My cabin is starboard side, as we head north from the Caribbean island of Grand Turk toward Miami, Florida. The ship's speed is 19.1 knots and sea depth is a whopping 16,120 feet. I wonder if the fish down deep sense any climate change in the ocean.
I've never heard innocent fish arguing with each other about political topics or any other topics. "Hey, this water is warmer than last year!" They don't say that, but maybe they feel it. Meanwhile, they just swim and feed in the blue green depths.
But for me, I do take a political position. I figure cutting industrial emissions and greenhouse gasses will help slow down climate change. In my opinion, the United States, as a world leader, should have stayed in the Paris Climate Accords. As we attempt to prevent nuclear war, we are acting as a protector of nations, communities, and the earth. Why don't we protect the earth in the area of climate change?

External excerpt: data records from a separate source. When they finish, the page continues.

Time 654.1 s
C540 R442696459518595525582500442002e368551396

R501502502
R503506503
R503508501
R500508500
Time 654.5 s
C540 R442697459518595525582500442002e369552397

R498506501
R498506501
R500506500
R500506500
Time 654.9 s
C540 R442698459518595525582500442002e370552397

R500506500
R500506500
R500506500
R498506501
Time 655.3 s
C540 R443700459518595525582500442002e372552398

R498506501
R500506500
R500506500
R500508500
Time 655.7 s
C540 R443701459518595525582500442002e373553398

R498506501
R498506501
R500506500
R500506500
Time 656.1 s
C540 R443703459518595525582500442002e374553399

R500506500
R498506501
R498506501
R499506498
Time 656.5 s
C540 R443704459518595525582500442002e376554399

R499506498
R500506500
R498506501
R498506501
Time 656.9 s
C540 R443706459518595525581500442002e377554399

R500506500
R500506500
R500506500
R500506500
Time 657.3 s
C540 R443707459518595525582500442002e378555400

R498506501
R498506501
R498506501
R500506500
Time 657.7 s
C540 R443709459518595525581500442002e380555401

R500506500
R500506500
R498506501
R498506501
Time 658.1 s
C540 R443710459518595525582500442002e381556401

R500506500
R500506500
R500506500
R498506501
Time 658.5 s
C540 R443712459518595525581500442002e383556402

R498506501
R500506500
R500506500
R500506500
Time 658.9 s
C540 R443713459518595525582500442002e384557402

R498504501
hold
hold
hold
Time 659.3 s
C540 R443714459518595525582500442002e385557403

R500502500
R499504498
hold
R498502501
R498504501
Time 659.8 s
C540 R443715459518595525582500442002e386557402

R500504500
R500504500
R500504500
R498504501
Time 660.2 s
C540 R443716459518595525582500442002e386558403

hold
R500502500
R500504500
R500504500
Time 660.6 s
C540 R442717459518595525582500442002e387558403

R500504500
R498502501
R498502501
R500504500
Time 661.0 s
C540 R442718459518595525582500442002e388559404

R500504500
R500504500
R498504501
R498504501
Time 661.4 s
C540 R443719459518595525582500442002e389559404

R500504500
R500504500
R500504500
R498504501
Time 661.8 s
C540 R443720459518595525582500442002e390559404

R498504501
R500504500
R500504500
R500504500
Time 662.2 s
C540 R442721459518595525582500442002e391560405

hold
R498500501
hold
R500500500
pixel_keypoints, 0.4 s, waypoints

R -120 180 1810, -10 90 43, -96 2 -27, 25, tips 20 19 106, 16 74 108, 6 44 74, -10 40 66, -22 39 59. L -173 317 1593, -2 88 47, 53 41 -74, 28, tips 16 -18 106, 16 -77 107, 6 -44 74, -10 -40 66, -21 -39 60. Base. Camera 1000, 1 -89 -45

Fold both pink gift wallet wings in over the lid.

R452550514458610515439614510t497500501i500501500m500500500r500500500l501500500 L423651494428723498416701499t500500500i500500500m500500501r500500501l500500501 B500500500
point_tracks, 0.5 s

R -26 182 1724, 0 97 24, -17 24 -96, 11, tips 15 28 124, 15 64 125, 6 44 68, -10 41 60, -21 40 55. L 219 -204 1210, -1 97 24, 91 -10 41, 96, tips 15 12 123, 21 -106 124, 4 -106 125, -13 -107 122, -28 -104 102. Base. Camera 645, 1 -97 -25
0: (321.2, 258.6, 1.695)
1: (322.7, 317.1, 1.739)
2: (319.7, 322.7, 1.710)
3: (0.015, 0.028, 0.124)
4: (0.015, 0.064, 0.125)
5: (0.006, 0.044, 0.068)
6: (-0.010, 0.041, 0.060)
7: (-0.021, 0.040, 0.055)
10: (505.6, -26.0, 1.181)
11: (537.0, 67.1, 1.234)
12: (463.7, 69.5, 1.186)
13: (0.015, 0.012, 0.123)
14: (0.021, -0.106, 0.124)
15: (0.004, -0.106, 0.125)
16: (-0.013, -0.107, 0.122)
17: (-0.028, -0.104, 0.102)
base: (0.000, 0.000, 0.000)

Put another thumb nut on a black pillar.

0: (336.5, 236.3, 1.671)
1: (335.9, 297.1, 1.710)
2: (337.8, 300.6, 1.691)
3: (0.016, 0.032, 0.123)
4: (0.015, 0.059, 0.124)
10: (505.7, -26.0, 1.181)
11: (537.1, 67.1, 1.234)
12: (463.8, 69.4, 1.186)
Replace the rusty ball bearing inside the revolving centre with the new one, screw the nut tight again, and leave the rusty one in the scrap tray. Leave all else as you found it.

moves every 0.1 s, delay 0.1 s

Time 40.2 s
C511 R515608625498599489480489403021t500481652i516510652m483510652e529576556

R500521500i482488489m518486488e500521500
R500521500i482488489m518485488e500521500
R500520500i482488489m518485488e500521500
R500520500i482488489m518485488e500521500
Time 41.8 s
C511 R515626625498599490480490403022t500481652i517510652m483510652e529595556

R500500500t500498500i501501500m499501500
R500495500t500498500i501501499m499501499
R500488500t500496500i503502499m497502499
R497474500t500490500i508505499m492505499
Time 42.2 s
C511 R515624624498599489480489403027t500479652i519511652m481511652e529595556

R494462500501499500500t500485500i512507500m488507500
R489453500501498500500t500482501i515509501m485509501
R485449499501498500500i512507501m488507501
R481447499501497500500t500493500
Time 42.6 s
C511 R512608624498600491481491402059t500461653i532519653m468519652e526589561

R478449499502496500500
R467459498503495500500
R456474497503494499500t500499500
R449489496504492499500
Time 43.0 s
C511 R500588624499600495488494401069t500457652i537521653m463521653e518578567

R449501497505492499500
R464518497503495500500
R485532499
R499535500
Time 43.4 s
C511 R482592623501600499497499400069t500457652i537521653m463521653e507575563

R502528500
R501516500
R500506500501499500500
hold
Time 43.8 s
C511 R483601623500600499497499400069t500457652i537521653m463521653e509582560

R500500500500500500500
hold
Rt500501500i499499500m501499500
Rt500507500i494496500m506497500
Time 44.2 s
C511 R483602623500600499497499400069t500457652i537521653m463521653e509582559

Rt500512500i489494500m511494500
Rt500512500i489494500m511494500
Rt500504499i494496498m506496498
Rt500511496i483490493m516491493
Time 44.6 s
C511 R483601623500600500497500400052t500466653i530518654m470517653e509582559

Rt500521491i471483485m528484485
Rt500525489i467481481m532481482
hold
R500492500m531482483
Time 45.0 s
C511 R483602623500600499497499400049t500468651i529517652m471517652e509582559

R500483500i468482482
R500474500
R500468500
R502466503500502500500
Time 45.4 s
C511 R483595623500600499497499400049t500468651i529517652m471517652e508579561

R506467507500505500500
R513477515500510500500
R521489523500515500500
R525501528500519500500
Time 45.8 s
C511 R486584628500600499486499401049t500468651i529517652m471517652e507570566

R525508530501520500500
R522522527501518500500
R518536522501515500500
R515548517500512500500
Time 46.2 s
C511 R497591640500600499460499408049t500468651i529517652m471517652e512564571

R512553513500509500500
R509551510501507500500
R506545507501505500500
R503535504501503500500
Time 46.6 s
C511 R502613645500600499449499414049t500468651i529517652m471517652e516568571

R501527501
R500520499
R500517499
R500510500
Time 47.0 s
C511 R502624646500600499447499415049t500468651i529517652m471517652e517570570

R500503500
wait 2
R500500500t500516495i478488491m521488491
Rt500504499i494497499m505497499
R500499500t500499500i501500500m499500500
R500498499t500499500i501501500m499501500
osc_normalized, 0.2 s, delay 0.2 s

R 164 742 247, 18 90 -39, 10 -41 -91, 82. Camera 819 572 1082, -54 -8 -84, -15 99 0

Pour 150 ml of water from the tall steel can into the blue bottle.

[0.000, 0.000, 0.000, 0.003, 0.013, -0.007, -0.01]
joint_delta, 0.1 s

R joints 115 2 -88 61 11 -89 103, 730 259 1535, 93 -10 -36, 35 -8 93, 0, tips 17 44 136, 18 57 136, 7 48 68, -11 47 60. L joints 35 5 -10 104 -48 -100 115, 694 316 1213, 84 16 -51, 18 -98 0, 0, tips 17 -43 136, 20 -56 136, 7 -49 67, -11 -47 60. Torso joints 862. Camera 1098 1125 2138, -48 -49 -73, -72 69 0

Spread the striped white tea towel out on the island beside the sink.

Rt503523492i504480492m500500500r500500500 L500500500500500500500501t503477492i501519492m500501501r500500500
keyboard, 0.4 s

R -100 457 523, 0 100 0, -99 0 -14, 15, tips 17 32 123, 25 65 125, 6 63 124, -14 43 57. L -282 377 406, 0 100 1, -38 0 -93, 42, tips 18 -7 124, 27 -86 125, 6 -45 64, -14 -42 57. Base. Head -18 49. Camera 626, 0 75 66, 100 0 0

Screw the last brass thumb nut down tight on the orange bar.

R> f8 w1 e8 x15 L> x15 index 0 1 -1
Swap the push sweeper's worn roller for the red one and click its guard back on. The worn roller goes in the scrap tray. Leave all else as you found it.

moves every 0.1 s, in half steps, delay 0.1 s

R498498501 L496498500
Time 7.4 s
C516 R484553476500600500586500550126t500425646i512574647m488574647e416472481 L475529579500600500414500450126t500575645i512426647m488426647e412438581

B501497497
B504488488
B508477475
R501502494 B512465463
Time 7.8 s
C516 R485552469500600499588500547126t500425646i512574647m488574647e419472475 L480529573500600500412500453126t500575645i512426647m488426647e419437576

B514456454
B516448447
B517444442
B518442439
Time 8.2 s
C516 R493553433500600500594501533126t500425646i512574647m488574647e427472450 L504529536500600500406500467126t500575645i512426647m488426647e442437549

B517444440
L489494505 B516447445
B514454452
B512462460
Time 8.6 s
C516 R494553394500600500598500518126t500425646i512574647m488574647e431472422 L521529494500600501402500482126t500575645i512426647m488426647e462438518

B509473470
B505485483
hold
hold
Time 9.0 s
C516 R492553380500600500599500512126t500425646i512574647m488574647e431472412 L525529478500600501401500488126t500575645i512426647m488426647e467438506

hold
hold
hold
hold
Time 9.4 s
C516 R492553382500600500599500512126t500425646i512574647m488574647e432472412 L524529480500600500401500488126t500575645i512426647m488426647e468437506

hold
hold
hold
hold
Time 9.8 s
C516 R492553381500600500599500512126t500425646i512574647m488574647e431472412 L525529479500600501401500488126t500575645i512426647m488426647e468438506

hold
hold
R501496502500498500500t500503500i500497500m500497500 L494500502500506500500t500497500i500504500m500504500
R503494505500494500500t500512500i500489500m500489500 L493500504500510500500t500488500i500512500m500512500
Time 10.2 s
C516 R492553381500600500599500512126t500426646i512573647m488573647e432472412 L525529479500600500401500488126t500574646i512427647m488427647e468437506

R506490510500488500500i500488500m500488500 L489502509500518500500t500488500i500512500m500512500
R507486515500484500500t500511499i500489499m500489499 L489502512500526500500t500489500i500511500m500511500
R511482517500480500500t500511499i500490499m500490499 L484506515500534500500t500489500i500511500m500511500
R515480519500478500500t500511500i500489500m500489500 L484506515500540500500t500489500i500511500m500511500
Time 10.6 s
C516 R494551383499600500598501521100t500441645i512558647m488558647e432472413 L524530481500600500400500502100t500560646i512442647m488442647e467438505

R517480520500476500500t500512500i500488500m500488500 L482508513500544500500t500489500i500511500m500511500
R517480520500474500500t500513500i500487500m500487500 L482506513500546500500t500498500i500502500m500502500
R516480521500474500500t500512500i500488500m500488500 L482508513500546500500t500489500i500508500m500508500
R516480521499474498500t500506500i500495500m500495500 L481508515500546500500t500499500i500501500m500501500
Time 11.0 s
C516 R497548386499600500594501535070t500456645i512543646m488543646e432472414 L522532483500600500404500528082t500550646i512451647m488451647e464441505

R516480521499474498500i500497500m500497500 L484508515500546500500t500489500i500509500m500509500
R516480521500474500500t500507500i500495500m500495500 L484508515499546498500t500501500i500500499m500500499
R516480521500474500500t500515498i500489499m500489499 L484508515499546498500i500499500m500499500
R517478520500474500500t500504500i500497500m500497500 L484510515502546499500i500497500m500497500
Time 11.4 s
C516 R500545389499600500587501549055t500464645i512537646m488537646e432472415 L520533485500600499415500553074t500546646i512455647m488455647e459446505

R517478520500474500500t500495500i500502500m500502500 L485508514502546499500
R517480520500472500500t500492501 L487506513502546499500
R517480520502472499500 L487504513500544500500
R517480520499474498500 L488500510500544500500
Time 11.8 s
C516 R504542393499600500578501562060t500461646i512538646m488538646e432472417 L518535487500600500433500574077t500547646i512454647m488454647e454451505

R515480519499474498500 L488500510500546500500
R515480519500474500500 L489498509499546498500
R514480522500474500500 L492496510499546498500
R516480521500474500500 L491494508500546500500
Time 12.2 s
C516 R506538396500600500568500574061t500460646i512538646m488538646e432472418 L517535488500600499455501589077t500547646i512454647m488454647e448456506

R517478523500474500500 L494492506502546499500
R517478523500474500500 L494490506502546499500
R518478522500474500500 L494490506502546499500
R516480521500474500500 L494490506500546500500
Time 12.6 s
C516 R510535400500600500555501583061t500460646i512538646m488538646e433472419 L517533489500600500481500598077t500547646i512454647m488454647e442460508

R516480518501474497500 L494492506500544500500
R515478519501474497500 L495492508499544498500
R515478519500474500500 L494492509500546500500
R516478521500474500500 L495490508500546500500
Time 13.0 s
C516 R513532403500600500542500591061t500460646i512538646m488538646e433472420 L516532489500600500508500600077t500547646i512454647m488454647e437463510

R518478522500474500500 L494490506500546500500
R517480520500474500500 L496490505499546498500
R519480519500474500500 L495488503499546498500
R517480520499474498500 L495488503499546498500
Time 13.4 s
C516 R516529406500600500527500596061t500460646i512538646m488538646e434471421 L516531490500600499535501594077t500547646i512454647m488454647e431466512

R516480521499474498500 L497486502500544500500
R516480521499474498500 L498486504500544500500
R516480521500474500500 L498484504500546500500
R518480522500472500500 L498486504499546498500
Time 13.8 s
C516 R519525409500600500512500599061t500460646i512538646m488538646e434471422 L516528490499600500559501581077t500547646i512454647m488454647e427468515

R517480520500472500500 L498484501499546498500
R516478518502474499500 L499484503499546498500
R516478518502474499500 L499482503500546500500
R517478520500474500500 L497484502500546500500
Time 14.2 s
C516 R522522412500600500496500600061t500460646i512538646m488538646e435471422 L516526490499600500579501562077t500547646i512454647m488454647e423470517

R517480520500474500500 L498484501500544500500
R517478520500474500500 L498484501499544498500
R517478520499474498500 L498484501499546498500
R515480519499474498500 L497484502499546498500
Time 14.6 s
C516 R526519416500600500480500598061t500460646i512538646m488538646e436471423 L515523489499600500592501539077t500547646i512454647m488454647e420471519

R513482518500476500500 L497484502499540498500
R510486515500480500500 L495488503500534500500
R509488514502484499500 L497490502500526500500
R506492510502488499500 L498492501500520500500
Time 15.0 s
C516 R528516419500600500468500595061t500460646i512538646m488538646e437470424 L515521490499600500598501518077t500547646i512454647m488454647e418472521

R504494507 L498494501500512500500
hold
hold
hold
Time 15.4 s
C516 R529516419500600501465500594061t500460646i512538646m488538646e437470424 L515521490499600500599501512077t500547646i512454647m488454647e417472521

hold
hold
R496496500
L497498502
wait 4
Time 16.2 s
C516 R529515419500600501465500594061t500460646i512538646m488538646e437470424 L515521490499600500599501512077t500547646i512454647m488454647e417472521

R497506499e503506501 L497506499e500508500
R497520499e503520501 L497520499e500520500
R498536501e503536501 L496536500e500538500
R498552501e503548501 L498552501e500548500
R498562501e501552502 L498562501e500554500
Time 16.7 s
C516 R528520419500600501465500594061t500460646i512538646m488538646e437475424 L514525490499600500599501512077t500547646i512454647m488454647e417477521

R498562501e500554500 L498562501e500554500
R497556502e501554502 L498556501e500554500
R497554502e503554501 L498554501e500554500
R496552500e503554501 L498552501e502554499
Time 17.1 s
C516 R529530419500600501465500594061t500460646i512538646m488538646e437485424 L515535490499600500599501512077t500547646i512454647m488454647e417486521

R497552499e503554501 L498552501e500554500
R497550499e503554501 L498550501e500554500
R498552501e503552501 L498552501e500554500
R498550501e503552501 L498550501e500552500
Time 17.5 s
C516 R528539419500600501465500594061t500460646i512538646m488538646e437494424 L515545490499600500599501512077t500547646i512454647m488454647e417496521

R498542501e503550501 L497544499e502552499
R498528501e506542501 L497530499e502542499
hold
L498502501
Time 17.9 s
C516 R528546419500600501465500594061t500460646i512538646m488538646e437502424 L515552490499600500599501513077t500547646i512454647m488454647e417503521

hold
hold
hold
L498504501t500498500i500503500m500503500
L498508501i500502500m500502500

Our group on the Carnival Glory includes my son, my daughter and her husband and their two children, my son-in-law's parents, my husband and me. We have not discussed climate change over dinner. We are here to have fun. We have gone swimming on the beaches of St. Thomas, Half Moon Cay and Grand Turk, each with lovely aqua waters. The clarity of the ocean in Half Moon Cay startled me, as clear as a glass table. It was so clear it permitted me to see the ocean floor, and walk out as far as I could, until I was in over my head, treading water. I did this for hours with a smile off my face all day.
Now, toward the end of our cruise, I meditate on my balcony. The breeze is strong and blows my hair. I love the motion of the sea. The clouds glow pink, their layers lit up like a heavenly rose garden floating by with the breeze.
I am enraptured, fascinated and riveted by the view from my balcony. With a false security on board the Carnival Glory, a "great mother ship" life seems good. But if, when we dock in the port of Miami, the ocean has covered Miami Beach and lapped over the road to our hotel, we will wake up in a hurry.
I will quickly order from Amazon.com the new "climate-change-fin-growing-medication." I will not flounder around and order it for my entire family right away. Our grandchildren had better all grow fins and learn how to swim and breathe underwater.
I'm just kidding you, here, or am I?